On July 30, 2021, the National Women’s Law Center, the Women’s Sports Foundation, 63 other organizations committed to advancing gender justice, and our pro bono partners at Selendy & Gay PLLC filed an amicus brief in the Ninth Circuit to support professional soccer players on the United States Women’s National Team (USWNT) who are fighting for equal pay. The USWNT players appealed to the Ninth Circuit after a federal district court judge dismissed their equal pay claims under the Equal Pay Act (EPA) and Title VII of the Civil Rights Act of 1964 (Title VII), and the parties settled their other claims. The players are represented by the law firms of Mayer Brown LLP and Winston & Strawn LLP.

Under the EPA, the U.S. Soccer Federation is not allowed to pay men and women differently for equal work, which is work that requires the same skill, effort, and responsibility. However, for decades, the U.S. Soccer Federation has paid USWNT players at substantially lower rates than their male counterparts on the U.S. men’s soccer team.

Both teams play twenty non-tournament games in a season, where male players are paid $13,166 on average for winning a game, whereas female players are only paid $4,950 on average for a win. Compensation for World Cup participation is more drastic. In 2014, the men’s team received a $5.375 million bonus for losing early in the tournament, whereas the women’s team only received a $1.725 million bonus for winning the 2015 World Cup—the most watched soccer game in American history.

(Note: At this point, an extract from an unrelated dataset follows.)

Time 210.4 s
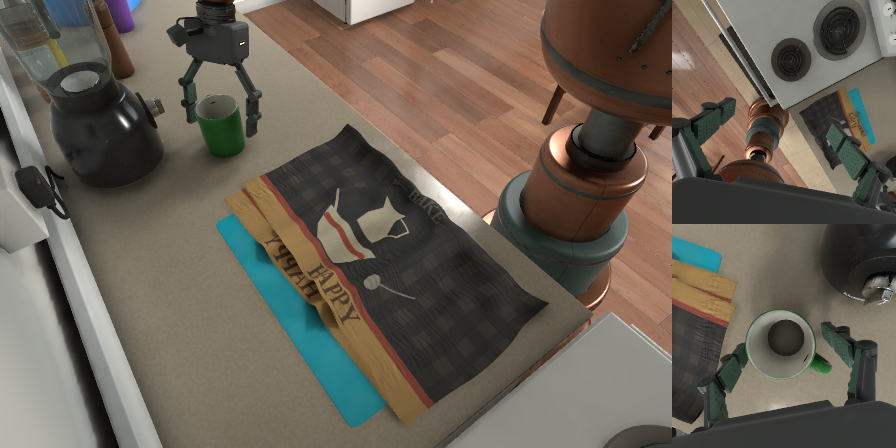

In this amicus brief, we highlighted the district court’s legal errors when it dismissed the USWNT’s EPA claim and their sex discrimination claim under Title VII, and explained the broader context of sex discrimination when it comes to pay. The U.S. Soccer Federation argues that it did not pay USWNT players less than their male counterparts when looking at the players’ total compensation and the district court agreed. However, the EPA requires an equal rate of pay, not merely the same total compensation. The women’s team played and won more games and that’s why they were altogether paid slightly more. When looking at the rates of pay for appearance fees and bonuses, as required by the EPA, the women received substantially lower rates than the men and this is against the law.

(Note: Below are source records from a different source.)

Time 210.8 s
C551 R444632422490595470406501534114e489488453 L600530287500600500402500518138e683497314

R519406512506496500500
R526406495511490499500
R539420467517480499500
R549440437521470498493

The district court also improperly relied on the negotiated collective bargaining agreement as a defense to the equal pay claim, but the U.S. Soccer Federation never offered the USWNT the same deal as the men’s team. In fact, if the USWNT had been offered the men’s agreement, the USWNT players would have made tens of millions of dollars more in compensation. Federal regulations and case law clearly provide that a collective bargaining agreement is not a defense to an equal pay claim. Federal law recognizes that women face sex discrimination in salary negotiations and employers cannot escape liability by merely pointing to a collective bargaining agreement.

 

Despite the USWNT’s unparalleled success, these elite players, like so many women in varying industries and occupations throughout our country, have been paid substantially less for the same work. Women across the United States still experience a wage gap in nearly every occupation, with even larger wage gaps for Black women, Latinas, Native women, and some groups of Asian American women, leading to a loss of hundreds of thousands of dollars over the course of a lifetime. Sex, race, discrimination and bias, occupational segregation, lack of workplace supports for caregiving and other responsibilities that tend to fall on women are the driving forces behind the wage gap and persist, including in high-level sports.

At NWLC, we are working to advance equal pay and close existing gender and racial wage gaps through federal and state legislative efforts and litigation. We are in solidarity with the USWNT players who are fighting for equal pay, and we urge the Ninth Circuit to reverse the district court’s ruling and allow the team’s equal pay and sex discrimination claims to proceed.